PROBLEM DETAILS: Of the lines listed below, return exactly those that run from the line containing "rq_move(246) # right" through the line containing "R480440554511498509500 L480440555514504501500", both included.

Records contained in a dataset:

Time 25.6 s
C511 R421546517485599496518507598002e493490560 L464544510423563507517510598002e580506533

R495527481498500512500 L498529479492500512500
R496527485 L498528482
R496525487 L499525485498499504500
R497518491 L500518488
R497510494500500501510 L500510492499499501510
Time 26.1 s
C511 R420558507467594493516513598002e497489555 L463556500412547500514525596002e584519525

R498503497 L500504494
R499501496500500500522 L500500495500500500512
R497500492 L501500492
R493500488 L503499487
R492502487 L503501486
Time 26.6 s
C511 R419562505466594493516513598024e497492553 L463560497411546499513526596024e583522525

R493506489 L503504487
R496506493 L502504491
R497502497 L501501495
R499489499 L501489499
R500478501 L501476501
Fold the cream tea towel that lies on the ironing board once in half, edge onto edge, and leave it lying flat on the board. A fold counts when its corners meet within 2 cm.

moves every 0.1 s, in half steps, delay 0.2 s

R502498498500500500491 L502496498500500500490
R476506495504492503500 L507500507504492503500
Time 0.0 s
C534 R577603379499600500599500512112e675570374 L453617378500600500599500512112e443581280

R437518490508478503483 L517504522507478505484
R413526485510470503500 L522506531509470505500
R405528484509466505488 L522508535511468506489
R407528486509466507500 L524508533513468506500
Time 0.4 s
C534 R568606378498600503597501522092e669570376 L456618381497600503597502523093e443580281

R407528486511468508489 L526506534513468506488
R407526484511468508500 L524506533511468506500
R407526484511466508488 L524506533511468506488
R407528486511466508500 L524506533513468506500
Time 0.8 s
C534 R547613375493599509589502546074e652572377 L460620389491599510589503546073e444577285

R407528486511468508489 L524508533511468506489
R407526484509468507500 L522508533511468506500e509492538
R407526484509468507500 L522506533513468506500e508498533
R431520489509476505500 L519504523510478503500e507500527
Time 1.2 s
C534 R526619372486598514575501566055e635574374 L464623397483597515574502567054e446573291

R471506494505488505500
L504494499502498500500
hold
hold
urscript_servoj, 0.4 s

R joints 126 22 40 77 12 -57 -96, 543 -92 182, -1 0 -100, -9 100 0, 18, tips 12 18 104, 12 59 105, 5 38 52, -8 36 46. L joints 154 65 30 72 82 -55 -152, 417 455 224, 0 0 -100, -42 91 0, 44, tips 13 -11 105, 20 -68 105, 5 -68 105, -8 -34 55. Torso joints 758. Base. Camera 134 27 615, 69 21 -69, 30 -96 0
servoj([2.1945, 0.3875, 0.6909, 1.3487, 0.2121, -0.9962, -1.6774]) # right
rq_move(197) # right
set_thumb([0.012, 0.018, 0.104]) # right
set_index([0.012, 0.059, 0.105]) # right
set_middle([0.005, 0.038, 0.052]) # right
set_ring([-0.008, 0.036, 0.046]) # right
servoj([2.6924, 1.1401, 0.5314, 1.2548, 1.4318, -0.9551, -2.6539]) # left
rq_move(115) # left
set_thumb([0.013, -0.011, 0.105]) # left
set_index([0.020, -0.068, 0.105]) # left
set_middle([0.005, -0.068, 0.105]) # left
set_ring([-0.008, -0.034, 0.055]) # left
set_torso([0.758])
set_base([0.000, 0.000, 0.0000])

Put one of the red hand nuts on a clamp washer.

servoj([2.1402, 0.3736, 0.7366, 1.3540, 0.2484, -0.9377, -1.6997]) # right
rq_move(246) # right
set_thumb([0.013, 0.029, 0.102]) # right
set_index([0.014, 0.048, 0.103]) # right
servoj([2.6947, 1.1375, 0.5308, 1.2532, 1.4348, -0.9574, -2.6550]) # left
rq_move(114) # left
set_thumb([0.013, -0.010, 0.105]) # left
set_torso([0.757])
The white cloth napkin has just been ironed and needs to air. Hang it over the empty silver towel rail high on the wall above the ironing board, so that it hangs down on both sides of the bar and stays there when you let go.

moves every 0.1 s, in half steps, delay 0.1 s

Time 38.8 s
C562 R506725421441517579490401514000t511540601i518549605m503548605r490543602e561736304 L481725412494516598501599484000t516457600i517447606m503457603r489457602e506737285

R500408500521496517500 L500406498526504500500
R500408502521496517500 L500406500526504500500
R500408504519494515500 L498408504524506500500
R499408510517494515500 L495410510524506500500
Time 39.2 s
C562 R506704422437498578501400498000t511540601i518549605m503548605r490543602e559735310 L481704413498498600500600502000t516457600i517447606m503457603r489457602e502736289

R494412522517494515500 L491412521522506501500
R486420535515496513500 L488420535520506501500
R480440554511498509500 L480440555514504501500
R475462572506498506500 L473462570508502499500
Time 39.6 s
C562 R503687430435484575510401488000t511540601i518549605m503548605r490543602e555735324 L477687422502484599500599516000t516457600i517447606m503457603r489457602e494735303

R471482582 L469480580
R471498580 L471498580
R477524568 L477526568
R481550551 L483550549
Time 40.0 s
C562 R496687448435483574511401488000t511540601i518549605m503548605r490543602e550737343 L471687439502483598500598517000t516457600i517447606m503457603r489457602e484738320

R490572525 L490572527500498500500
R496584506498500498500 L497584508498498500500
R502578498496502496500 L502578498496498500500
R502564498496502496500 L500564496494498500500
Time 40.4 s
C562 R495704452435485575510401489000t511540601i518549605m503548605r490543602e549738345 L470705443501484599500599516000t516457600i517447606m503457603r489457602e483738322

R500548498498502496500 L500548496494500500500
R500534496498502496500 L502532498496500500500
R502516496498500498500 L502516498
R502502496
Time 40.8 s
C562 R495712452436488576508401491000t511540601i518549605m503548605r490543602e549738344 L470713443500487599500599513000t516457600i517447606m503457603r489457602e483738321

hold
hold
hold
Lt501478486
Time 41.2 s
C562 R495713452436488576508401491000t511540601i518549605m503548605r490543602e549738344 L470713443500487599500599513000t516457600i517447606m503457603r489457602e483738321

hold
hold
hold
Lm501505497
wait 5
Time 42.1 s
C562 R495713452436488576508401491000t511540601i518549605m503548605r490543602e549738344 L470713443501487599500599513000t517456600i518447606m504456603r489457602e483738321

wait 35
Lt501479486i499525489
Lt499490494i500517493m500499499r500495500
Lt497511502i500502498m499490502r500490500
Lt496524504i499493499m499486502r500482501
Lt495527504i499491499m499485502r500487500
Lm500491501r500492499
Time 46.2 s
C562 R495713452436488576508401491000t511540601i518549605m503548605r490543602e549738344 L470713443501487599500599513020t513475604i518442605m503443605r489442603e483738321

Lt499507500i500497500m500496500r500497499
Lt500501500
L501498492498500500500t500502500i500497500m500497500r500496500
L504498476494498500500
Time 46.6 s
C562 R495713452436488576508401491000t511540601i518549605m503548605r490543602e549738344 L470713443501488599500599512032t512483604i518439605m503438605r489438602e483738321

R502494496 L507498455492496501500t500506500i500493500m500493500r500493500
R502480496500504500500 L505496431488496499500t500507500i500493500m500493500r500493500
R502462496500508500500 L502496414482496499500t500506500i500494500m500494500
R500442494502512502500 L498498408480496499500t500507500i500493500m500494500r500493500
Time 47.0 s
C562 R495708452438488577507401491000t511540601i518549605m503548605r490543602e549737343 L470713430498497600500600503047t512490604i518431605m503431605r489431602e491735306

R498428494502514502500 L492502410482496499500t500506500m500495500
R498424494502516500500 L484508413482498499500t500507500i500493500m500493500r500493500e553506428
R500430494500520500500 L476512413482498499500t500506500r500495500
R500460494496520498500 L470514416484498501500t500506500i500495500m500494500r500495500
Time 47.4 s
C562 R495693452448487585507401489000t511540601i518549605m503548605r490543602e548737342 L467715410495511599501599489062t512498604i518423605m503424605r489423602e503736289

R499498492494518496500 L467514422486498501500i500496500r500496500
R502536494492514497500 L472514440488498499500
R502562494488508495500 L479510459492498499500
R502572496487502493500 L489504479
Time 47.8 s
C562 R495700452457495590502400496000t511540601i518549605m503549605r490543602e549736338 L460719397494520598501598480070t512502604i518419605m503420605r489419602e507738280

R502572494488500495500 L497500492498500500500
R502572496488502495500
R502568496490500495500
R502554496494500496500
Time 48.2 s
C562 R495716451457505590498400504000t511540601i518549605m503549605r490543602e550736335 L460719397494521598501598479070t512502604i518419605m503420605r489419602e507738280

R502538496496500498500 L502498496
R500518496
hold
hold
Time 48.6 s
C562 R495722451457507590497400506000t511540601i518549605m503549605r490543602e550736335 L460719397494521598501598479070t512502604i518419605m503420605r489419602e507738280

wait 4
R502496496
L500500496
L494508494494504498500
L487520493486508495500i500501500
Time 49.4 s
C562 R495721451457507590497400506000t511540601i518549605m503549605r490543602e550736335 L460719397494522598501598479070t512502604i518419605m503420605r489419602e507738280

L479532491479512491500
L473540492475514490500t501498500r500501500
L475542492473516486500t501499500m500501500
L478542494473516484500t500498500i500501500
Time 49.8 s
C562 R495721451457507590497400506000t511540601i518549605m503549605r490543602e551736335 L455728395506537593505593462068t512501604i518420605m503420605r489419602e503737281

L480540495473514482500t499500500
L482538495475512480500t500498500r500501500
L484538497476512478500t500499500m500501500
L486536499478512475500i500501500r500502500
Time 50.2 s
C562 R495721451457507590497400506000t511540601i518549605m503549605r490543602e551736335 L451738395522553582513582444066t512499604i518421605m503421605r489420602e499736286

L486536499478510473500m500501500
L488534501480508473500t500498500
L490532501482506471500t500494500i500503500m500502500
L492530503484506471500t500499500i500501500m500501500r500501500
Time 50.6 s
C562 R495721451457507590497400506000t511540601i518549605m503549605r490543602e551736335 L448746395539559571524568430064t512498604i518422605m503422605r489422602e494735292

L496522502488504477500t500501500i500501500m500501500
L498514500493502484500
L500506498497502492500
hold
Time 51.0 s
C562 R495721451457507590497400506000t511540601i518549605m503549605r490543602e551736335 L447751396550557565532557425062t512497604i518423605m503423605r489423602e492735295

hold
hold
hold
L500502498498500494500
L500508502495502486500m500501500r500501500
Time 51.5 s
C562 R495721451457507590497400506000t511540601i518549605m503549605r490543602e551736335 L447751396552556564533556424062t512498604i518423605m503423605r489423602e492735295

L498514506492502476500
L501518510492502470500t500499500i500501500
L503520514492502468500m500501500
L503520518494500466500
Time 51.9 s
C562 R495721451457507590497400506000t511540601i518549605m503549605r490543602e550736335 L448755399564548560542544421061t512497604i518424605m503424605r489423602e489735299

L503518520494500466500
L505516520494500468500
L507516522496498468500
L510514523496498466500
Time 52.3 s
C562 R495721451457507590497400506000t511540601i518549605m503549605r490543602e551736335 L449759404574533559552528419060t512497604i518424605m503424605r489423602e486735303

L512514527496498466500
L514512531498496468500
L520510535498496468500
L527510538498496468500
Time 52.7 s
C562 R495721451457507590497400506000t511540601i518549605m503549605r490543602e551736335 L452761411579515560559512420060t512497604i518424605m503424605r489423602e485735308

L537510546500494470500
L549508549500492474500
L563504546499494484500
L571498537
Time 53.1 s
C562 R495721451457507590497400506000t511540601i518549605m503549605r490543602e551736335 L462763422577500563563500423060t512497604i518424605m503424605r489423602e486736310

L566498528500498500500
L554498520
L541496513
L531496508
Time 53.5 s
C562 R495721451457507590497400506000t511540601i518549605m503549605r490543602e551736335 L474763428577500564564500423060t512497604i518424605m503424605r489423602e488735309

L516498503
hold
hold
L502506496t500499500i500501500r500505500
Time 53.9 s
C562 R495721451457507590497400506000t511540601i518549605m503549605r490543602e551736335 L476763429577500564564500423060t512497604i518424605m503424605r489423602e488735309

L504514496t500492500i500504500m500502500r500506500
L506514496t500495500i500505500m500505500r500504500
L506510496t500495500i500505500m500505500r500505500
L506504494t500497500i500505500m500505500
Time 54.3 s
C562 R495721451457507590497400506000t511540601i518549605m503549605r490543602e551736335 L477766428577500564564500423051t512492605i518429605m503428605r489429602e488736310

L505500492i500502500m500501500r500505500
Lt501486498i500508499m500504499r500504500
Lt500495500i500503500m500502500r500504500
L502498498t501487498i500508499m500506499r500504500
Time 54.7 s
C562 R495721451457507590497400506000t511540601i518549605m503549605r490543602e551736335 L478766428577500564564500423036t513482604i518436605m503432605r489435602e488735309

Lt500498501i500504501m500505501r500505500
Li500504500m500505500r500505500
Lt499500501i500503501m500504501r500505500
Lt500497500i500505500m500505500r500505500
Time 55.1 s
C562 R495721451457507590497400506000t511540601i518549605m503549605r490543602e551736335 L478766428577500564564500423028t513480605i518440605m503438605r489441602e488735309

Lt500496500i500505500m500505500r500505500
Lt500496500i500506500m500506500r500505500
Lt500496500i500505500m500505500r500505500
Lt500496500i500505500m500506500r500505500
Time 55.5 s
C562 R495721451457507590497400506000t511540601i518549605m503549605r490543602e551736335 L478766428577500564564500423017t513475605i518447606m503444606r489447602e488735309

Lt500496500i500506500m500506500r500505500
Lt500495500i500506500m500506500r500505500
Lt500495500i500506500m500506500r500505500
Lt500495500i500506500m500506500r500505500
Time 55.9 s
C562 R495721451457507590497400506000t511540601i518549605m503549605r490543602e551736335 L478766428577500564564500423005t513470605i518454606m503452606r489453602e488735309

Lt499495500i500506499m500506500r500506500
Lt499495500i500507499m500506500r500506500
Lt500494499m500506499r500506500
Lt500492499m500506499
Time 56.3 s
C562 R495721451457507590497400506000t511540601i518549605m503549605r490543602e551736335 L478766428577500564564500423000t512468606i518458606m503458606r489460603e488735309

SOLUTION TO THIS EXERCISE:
rq_move(246) # right
set_thumb([0.013, 0.029, 0.102]) # right
set_index([0.014, 0.048, 0.103]) # right
servoj([2.6947, 1.1375, 0.5308, 1.2532, 1.4348, -0.9574, -2.6550]) # left
rq_move(114) # left
set_thumb([0.013, -0.010, 0.105]) # left
set_torso([0.757])
The white cloth napkin has just been ironed and needs to air. Hang it over the empty silver towel rail high on the wall above the ironing board, so that it hangs down on both sides of the bar and stays there when you let go.

moves every 0.1 s, in half steps, delay 0.1 s

Time 38.8 s
C562 R506725421441517579490401514000t511540601i518549605m503548605r490543602e561736304 L481725412494516598501599484000t516457600i517447606m503457603r489457602e506737285

R500408500521496517500 L500406498526504500500
R500408502521496517500 L500406500526504500500
R500408504519494515500 L498408504524506500500
R499408510517494515500 L495410510524506500500
Time 39.2 s
C562 R506704422437498578501400498000t511540601i518549605m503548605r490543602e559735310 L481704413498498600500600502000t516457600i517447606m503457603r489457602e502736289

R494412522517494515500 L491412521522506501500
R486420535515496513500 L488420535520506501500
R480440554511498509500 L480440555514504501500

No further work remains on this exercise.